The success of this led to the construction of an underground shaft to commence open-cut mining of the site in 1919. A number of leases were taken out on the property and adjacent land. A year later geophysical prospecting was undertaken, the first record of such a survey being undertaken in Queensland.

In 1921, a larger shaft was sunk to recover ore and a small treatment plant was erected in 1924 to facilitate work there. Mining continued with P.J. Madden purchasing the property outright. The existing house on the land, Fernbrook, built by architect, George Addison was demolished.

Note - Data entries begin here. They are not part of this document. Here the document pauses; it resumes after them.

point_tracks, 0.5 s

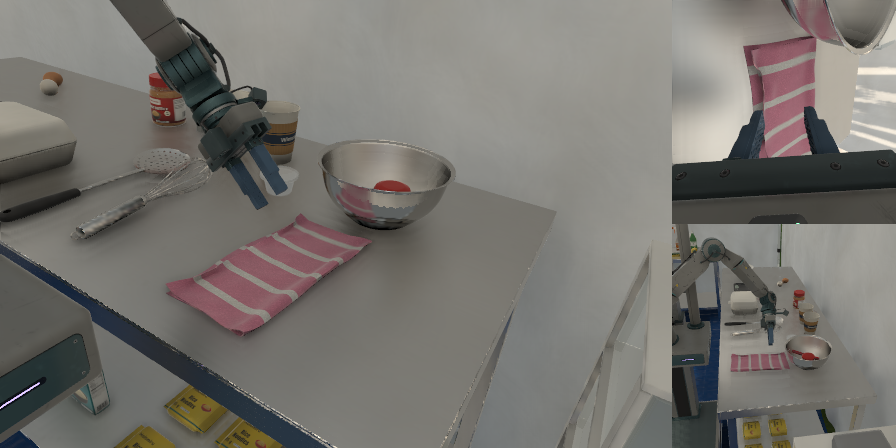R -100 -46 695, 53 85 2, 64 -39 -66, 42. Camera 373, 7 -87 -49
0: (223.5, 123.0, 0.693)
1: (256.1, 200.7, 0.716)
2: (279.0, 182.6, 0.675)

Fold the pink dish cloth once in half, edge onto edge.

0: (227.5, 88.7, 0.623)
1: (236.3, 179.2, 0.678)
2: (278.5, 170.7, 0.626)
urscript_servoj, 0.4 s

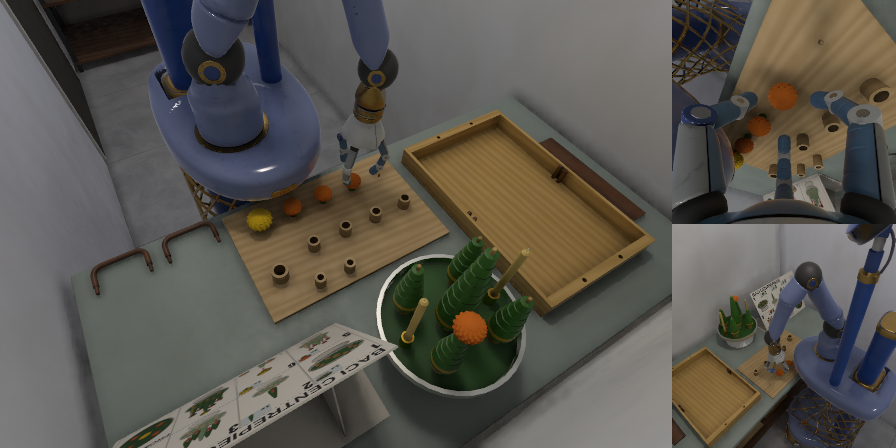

By 1929, the mine ceased operations, due to poor metal prices worldwide and the exhaustion of the higher grade reserve. Total production for the period 1919-1929 had been 227, 343 oz of silver and 1,795 tonnes of lead.

== University of Queensland experimental mine ==
Over the next two decades, the mine remained closed. Shafts and tunnels collapsed as timber rotted, and the land was susceptible to flooding from the Brisbane River. The University of Queensland leased the site in 1951, totalling 6 hectares for its Department of Mining. The property was owned by Brisbane City Council, who sold it to the Queensland government. In 1956, the state government provided to mine site to the University granting it permanent and exclusive surface and underground rights.

The open-cut and underground workings resumed, offering the University an opportunity to manage it as a working mine and teaching facility. Three shafts exist – the main shaft sunk to a depth of 290 ft, a ventilation shaft sunk to 150 ft and an inclined shaft sunk 65 degrees horizontal to the mine's 140 ft level. This was established by students of the Colombo Plan to gain experience.

The mine is part of the Julius Kruttschnitt Mineral Research Centre.